Wednesday, September 20th, 2017 | Blog

By 2025, the Alzheimer’s Society estimate that there will be one million people living with dementia across the United Kingdom. Because the demand for dementia care is rapidly increasing, the government and healthcare providers are thinking differently on how we provide new forms of care and support.


Dementia villages are a new way of providing care, they give residents much more freedom and flexibility than a traditional care home. The villages have their own infrastructure including shops and bars, allowing residents to socialise and freely enjoy the facilities available.


Hogeweyk in the Netherlands was the first dementia village of this kind, where 250 members of staff provide 24 hour care for 152 residents across 23 houses. The staff run the onsite bars, restaurants and shops, and are always ready to provide support should anything happen. Residents at Hogeweyk are calmer, happier and often require less medication.

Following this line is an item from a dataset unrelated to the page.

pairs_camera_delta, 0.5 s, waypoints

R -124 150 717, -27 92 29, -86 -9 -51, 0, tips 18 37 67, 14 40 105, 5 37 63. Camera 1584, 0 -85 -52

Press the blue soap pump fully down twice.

There isn’t a single building or service in Hogeweyk that accepts cash, as handling money can be distressing for some people living with dementia, so residents are free to take what they need. The emphasis of the dementia village is to remove confusing limitations. Staff will step should they feel there is any immediate danger. This hands off approach to providing dementia care results in a relaxed environment where residents don’t feel restricted.


The first UK dementia village is being planned in Canterbury and is expected to open in 2025. The concept is a positive step on the road to improving how we care for those living with dementia.